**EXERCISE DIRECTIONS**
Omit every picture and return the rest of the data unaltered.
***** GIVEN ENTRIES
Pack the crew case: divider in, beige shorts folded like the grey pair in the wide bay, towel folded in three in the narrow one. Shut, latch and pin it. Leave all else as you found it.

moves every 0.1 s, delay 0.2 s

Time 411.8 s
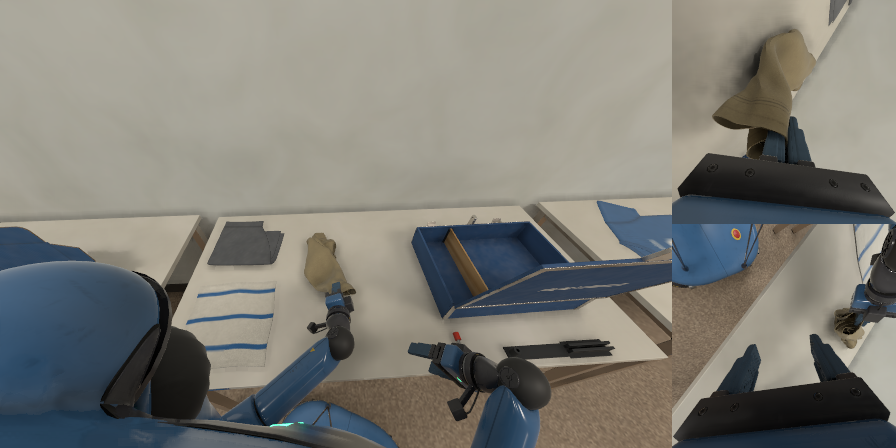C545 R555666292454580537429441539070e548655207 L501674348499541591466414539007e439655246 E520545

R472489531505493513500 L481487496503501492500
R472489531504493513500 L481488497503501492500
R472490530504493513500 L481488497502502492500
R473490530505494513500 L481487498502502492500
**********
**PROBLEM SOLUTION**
Pack the crew case: divider in, beige shorts folded like the grey pair in the wide bay, towel folded in three in the narrow one. Shut, latch and pin it. Leave all else as you found it.

moves every 0.1 s, delay 0.2 s

Time 411.8 s
C545 R555666292454580537429441539070e548655207 L501674348499541591466414539007e439655246 E520545

R472489531505493513500 L481487496503501492500
R472489531504493513500 L481488497503501492500
R472490530504493513500 L481488497502502492500
R473490530505494513500 L481487498502502492500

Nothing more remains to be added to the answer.